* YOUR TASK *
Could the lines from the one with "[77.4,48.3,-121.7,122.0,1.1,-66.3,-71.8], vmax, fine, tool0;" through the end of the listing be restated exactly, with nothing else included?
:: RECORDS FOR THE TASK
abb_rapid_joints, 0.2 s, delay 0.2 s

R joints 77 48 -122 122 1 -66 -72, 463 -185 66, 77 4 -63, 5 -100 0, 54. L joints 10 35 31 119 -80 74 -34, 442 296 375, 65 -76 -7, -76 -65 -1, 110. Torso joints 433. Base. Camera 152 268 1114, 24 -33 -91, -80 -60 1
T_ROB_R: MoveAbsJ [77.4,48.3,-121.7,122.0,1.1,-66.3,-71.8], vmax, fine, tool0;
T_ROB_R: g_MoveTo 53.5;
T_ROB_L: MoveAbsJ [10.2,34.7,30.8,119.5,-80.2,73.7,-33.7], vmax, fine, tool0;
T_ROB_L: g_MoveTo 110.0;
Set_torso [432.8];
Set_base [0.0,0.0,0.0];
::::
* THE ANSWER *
T_ROB_R: MoveAbsJ [77.4,48.3,-121.7,122.0,1.1,-66.3,-71.8], vmax, fine, tool0;
T_ROB_R: g_MoveTo 53.5;
T_ROB_L: MoveAbsJ [10.2,34.7,30.8,119.5,-80.2,73.7,-33.7], vmax, fine, tool0;
T_ROB_L: g_MoveTo 110.0;
Set_torso [432.8];
Set_base [0.0,0.0,0.0];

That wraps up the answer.